We see one out-of-job allocation, which is all we did, but three allocations for each job thread. Given that we ran 100,000 jobs, a graph showing allocations at only 21 memory addresses is something to look into further. Here are just the first few rows of the full CSV file:
Thread Index,Address 6,5514925648 4,4785904864 6,5514925648
Already, we see that the same memory address is being allocated by multiple jobs on the same thread. This shows that the fixed-size block that backs the Temp
allocator is being reused, at least on the same job thread.
Let’s go further and look at the next report which shows uniquely allocated memory address per thread. The first number is the thread index and the subsequent numbers are the memory addresses.

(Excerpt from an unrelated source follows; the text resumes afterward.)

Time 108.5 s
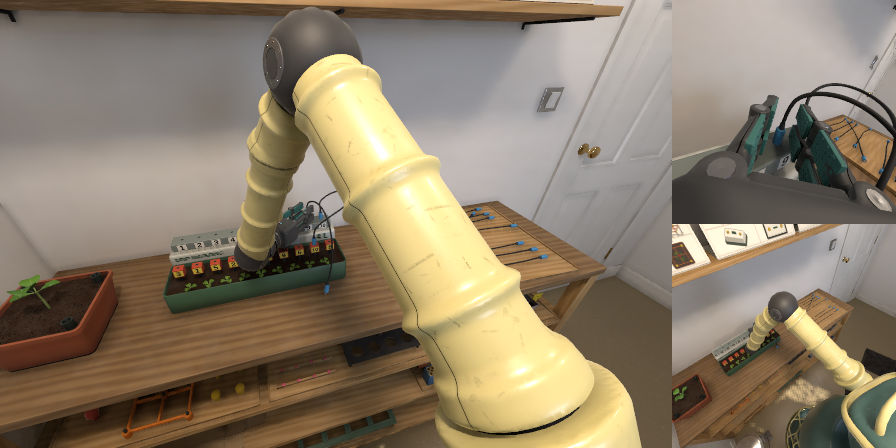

0,5727774816 1,4785480512,4785572336,4785803200,4785820144,4785887920,4785904864,5514925648,5727774816 2,4785480512,4785572336,4785803200,4785820144,4785887920,4785904864,5514925648,5727774816 3,4785480512,4785572336,4785803200,4785820144,4785887920,4785904864,5514925648,5727774816 4,4785480512,4785572336,4785803200,4785820144,4785887920,4785904864,5514925648,5727774816 5,4785480512,4785572336,4785803200,4785820144,4785887920,4785904864,5514925648,5727774816 6,4785480512,4785572336,4785803200,4785820144,4785887920,4785904864,5514925648,5727774816 7,4785480512,4785572336,4785803200,4785820144,4785887920,4785904864,5514925648,5727774816
Here we see again the one out-of-job allocation and 8 allocations on the job threads. That’s another curious result. Looking at the addresses, we see that they’re all the same! We even see the out-of-job allocated address being allocated by all of the job threads.
This is quite a find! It means that not only is the fixed-size blocks that back the Temp
allocator being shared among jobs on the same thread, but it’s also shared between jobs on multiple job threads and even out-of-job allocations. There isn’t simply one fixed-size block per thread but rather each thread has access to all of the fixed-size blocks.
Now let’s look at the final report: unique allocations across all threads.
4785480512 4785572336 4785803200 4785820144 4785887920 4785904864 5514925648 5727774816
This short list neatly cuts down the duplicates in the last report to reveal that there are just 8 fixed-size blocks. Having run the test many times, the results are always consistent. The number of Temp
allocators’ fixed-size blocks exactly matches the number of hardware threads on the CPU.